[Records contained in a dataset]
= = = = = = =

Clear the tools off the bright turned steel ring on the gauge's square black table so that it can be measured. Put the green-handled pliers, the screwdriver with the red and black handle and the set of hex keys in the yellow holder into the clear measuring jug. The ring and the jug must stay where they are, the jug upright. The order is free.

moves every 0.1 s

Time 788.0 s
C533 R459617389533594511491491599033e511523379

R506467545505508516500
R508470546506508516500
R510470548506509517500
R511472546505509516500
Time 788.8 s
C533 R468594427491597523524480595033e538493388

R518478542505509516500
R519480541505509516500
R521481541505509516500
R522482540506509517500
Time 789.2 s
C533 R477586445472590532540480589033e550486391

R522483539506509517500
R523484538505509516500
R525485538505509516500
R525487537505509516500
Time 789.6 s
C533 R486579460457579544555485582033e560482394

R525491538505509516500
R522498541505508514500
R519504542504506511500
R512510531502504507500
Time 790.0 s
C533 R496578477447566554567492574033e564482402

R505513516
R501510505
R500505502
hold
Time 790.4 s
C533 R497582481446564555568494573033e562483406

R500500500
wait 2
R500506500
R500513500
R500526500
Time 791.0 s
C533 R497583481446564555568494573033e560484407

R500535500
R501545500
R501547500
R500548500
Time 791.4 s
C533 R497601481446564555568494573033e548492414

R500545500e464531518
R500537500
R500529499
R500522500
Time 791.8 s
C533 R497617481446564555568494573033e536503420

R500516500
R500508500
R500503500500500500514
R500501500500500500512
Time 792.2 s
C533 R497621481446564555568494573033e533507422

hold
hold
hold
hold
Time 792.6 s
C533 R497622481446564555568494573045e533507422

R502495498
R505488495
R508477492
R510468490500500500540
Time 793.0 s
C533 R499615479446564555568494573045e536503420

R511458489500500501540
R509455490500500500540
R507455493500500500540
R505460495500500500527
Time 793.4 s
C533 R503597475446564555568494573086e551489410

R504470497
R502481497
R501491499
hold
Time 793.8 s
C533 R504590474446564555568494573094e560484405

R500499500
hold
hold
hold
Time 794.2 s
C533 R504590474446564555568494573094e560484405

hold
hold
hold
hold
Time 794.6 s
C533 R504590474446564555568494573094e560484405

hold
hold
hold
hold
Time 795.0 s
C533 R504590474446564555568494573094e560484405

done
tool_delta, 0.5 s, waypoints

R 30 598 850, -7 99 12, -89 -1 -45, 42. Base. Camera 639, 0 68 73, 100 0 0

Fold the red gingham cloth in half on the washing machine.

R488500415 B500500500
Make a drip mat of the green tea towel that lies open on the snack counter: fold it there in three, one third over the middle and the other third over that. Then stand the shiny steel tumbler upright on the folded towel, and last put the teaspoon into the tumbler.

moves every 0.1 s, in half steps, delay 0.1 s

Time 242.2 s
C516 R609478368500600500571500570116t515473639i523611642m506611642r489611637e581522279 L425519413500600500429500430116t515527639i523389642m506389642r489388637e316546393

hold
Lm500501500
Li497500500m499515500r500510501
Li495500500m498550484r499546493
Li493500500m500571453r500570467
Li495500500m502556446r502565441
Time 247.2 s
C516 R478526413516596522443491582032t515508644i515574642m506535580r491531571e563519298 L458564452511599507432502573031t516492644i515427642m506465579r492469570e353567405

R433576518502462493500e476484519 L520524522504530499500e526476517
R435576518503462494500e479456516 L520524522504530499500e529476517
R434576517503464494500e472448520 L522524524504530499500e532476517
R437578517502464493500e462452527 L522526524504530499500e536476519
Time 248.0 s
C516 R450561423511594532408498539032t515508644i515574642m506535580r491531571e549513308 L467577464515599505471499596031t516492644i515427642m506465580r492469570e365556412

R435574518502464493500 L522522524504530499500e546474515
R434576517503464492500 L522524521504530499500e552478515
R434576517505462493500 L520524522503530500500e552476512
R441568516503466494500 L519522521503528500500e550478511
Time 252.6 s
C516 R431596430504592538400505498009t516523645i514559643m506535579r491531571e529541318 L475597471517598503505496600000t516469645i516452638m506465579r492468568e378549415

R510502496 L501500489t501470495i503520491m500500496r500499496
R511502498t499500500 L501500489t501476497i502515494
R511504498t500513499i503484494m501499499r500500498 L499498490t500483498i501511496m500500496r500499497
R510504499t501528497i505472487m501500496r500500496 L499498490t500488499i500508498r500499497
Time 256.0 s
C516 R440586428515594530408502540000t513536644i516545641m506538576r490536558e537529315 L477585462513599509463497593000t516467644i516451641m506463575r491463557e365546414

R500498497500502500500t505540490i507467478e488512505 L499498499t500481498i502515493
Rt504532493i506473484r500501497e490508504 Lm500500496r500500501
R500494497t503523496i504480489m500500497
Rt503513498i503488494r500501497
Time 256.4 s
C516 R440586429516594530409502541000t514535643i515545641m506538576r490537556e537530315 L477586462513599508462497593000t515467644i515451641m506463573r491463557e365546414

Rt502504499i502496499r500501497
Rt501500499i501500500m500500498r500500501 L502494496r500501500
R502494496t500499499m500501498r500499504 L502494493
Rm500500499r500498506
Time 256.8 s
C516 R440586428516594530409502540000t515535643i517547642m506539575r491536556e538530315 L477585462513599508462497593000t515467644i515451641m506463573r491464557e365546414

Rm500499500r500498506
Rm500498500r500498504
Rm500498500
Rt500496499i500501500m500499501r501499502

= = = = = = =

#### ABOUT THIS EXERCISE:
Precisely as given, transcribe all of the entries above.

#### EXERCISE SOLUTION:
Clear the tools off the bright turned steel ring on the gauge's square black table so that it can be measured. Put the green-handled pliers, the screwdriver with the red and black handle and the set of hex keys in the yellow holder into the clear measuring jug. The ring and the jug must stay where they are, the jug upright. The order is free.

moves every 0.1 s

Time 788.0 s
C533 R459617389533594511491491599033e511523379

R506467545505508516500
R508470546506508516500
R510470548506509517500
R511472546505509516500
Time 788.8 s
C533 R468594427491597523524480595033e538493388

R518478542505509516500
R519480541505509516500
R521481541505509516500
R522482540506509517500
Time 789.2 s
C533 R477586445472590532540480589033e550486391

R522483539506509517500
R523484538505509516500
R525485538505509516500
R525487537505509516500
Time 789.6 s
C533 R486579460457579544555485582033e560482394

R525491538505509516500
R522498541505508514500
R519504542504506511500
R512510531502504507500
Time 790.0 s
C533 R496578477447566554567492574033e564482402

R505513516
R501510505
R500505502
hold
Time 790.4 s
C533 R497582481446564555568494573033e562483406

R500500500
wait 2
R500506500
R500513500
R500526500
Time 791.0 s
C533 R497583481446564555568494573033e560484407

R500535500
R501545500
R501547500
R500548500
Time 791.4 s
C533 R497601481446564555568494573033e548492414

R500545500e464531518
R500537500
R500529499
R500522500
Time 791.8 s
C533 R497617481446564555568494573033e536503420

R500516500
R500508500
R500503500500500500514
R500501500500500500512
Time 792.2 s
C533 R497621481446564555568494573033e533507422

hold
hold
hold
hold
Time 792.6 s
C533 R497622481446564555568494573045e533507422

R502495498
R505488495
R508477492
R510468490500500500540
Time 793.0 s
C533 R499615479446564555568494573045e536503420

R511458489500500501540
R509455490500500500540
R507455493500500500540
R505460495500500500527
Time 793.4 s
C533 R503597475446564555568494573086e551489410

R504470497
R502481497
R501491499
hold
Time 793.8 s
C533 R504590474446564555568494573094e560484405

R500499500
hold
hold
hold
Time 794.2 s
C533 R504590474446564555568494573094e560484405

hold
hold
hold
hold
Time 794.6 s
C533 R504590474446564555568494573094e560484405

hold
hold
hold
hold
Time 795.0 s
C533 R504590474446564555568494573094e560484405

done
tool_delta, 0.5 s, waypoints

R 30 598 850, -7 99 12, -89 -1 -45, 42. Base. Camera 639, 0 68 73, 100 0 0

Fold the red gingham cloth in half on the washing machine.

R488500415 B500500500
Make a drip mat of the green tea towel that lies open on the snack counter: fold it there in three, one third over the middle and the other third over that. Then stand the shiny steel tumbler upright on the folded towel, and last put the teaspoon into the tumbler.

moves every 0.1 s, in half steps, delay 0.1 s

Time 242.2 s
C516 R609478368500600500571500570116t515473639i523611642m506611642r489611637e581522279 L425519413500600500429500430116t515527639i523389642m506389642r489388637e316546393

hold
Lm500501500
Li497500500m499515500r500510501
Li495500500m498550484r499546493
Li493500500m500571453r500570467
Li495500500m502556446r502565441
Time 247.2 s
C516 R478526413516596522443491582032t515508644i515574642m506535580r491531571e563519298 L458564452511599507432502573031t516492644i515427642m506465579r492469570e353567405

R433576518502462493500e476484519 L520524522504530499500e526476517
R435576518503462494500e479456516 L520524522504530499500e529476517
R434576517503464494500e472448520 L522524524504530499500e532476517
R437578517502464493500e462452527 L522526524504530499500e536476519
Time 248.0 s
C516 R450561423511594532408498539032t515508644i515574642m506535580r491531571e549513308 L467577464515599505471499596031t516492644i515427642m506465580r492469570e365556412

R435574518502464493500 L522522524504530499500e546474515
R434576517503464492500 L522524521504530499500e552478515
R434576517505462493500 L520524522503530500500e552476512
R441568516503466494500 L519522521503528500500e550478511
Time 252.6 s
C516 R431596430504592538400505498009t516523645i514559643m506535579r491531571e529541318 L475597471517598503505496600000t516469645i516452638m506465579r492468568e378549415

R510502496 L501500489t501470495i503520491m500500496r500499496
R511502498t499500500 L501500489t501476497i502515494
R511504498t500513499i503484494m501499499r500500498 L499498490t500483498i501511496m500500496r500499497
R510504499t501528497i505472487m501500496r500500496 L499498490t500488499i500508498r500499497
Time 256.0 s
C516 R440586428515594530408502540000t513536644i516545641m506538576r490536558e537529315 L477585462513599509463497593000t516467644i516451641m506463575r491463557e365546414

R500498497500502500500t505540490i507467478e488512505 L499498499t500481498i502515493
Rt504532493i506473484r500501497e490508504 Lm500500496r500500501
R500494497t503523496i504480489m500500497
Rt503513498i503488494r500501497
Time 256.4 s
C516 R440586429516594530409502541000t514535643i515545641m506538576r490537556e537530315 L477586462513599508462497593000t515467644i515451641m506463573r491463557e365546414

Rt502504499i502496499r500501497
Rt501500499i501500500m500500498r500500501 L502494496r500501500
R502494496t500499499m500501498r500499504 L502494493
Rm500500499r500498506
Time 256.8 s
C516 R440586428516594530409502540000t515535643i517547642m506539575r491536556e538530315 L477585462513599508462497593000t515467644i515451641m506463573r491464557e365546414

Rm500499500r500498506
Rm500498500r500498504
Rm500498500
Rt500496499i500501500m500499501r501499502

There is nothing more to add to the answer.